So in the news this week. There is a trade deal between the United States of America and the United Kingdom. There is a renewed accord between Russia and China on the anniversary of the end of the Second World War. There is a new Pope in Rome. The cast of characters: Donald Trump, Keir Starmer, Xi Jinping, Vladimir Putin, with a thousand loyal party men, a hundred cardinals and Lord Mandelson in attendance.

If we put this all into the longest possible historical context — short of Robin Fox’s suggestion that we are still Palaeolithic man and short of the Weinsteins’ suggestion that we need A Hunter-Gatherer’s Guide to the 20th century — then we have to refer back to the history than began with St Peter.

Everything that divides East and West comes down to three historical accidents. The first is that St Peter was martyred in Rome (c. AD 68), the capital of the Roman Empire. The second historical accident is that Constantine adopted Christianity for his cause at the Battle of Milvian Bridge (312) and then adopted it for the empire when he became emperor. The third historical accident is that Constantine moved his capital to Byzantion in the East (330) and thus created the astonishing situation in which Rome was not the centre of Rome and, a few centuries later, that Rome the city was not even part of Rome the empire.

These historical accidents have vast salience in May 2025.

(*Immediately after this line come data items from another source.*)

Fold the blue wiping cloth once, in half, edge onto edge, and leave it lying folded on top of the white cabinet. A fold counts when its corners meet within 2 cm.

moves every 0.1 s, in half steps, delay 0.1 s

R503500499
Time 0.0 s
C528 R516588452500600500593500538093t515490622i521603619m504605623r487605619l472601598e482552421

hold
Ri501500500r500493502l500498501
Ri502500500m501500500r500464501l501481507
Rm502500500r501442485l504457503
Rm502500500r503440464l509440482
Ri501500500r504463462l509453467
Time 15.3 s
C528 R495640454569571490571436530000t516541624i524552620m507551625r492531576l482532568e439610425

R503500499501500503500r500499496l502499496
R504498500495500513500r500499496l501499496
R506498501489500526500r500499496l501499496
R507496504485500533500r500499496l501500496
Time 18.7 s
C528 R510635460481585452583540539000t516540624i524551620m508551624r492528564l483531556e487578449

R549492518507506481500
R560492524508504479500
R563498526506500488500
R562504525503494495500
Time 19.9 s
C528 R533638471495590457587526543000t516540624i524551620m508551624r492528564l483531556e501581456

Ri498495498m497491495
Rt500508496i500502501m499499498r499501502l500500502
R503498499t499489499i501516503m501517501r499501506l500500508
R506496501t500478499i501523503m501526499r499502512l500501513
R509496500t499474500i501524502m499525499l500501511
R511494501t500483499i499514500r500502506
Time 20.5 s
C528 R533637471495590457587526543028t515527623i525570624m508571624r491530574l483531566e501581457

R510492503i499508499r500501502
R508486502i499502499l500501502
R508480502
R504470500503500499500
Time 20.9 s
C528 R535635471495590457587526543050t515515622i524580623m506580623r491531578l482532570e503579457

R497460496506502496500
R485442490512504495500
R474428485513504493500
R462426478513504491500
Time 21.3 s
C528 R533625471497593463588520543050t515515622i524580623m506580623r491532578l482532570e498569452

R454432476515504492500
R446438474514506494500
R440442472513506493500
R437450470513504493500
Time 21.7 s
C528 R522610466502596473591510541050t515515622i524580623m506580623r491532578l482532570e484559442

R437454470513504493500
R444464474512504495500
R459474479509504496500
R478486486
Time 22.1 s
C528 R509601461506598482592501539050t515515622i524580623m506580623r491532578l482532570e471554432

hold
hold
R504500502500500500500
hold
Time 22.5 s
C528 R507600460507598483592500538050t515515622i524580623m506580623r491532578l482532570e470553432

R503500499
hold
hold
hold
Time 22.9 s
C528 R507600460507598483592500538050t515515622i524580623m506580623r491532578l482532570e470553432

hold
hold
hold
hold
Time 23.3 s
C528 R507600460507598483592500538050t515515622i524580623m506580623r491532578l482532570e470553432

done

Why? For a very simple reason.

No Papacy, no states.

The world until, let’s say, Pope Gelasius (d. 496), was a world of empires, where an empire was, as I said recently, a cancerous entity: an entity that was fluid, in the sense that it had frontiers, not borders, and was solipsistic, in the sense that it recognised the right of no other ruling order to exist. It recognised other empires de facto but not de iure. If Sargon the Great could conquer you, he would. Ditto for Rameses, Xerxes, Alexander, Caesar, Attila, Charlemagne, Genghis, Tamerlane, Suleyman, Napoleon, Hitler, Stalin. Actually, those last three were in breach of strict order: which is why reactions to Napoleon, Hitler and Stalin were not simply that of fear but of moral contempt: since they breached our sense that such cancerous solipsistic activity was no longer cricket. The new cricket, since, say, 1600 had been a state cricket. Where the state was not the empire. Whereas the empire was solipsistic and expansionary, the state more or less knew its place: it could still engage in colonial activity, but only within strict limits, as established in the rising laws of peace and laws of war in Europe and, after the 19th century, the entire world. Now we live in a world of states.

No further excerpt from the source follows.